Peanut Clusters
Sharon Raasch, Imperial, Neb.
1 lb. Peanuts, Red Skin
1 pkg. Chocolate Chips
1 pkg. Butterscotch Chips
Melt chips in a double boiler or microwave until melted. Then add peanuts and stir until all coated. Make balls and put on a non-stick paper to cool in refrigerator. *Can substitute any kinds of chips. Can also use toffee bits instead of peanuts or marshmallows and toffee bits in combination with the chips.
Christmas Popcorn
Marie Bortner, Hershey, Neb.
1-1/2 to 2 qts. Popcorn
1 c. Butter
1-1/3 c. Sugar
1/2 c. White Syrup
1 t. Vanilla
1 t. Salt
1/2 t. Soda
Cook mixture until it turns a caramel color, about 15 minutes. Pour over popcorn. Mix and cool.
*Can color syrup if desired.
Almond Toffee
Sheri Ann Holthus, McPherson, Kan.
1 lb. Brown Sugar
1 lb. Butter
1 lb. Almonds, finely chopped
2 Milk Chocolate Bars, broken
In a heavy skillet, melt butter.
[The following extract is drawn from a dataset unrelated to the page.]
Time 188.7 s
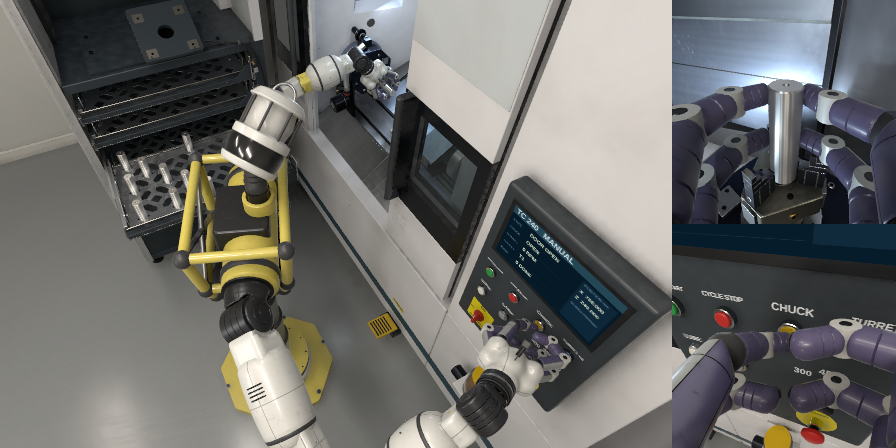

Add sugar. Bring to a boil, stirring constantly. Reduce heat and cook until mixture forms brittle ball when tests in cold water, about 12 minutes. Pour in buttered 12-inch round dish. After 1 minute, add chocolate and after another minute, spread to cover toffee. Immediately pour nuts over top and push into chocolate. Let harden.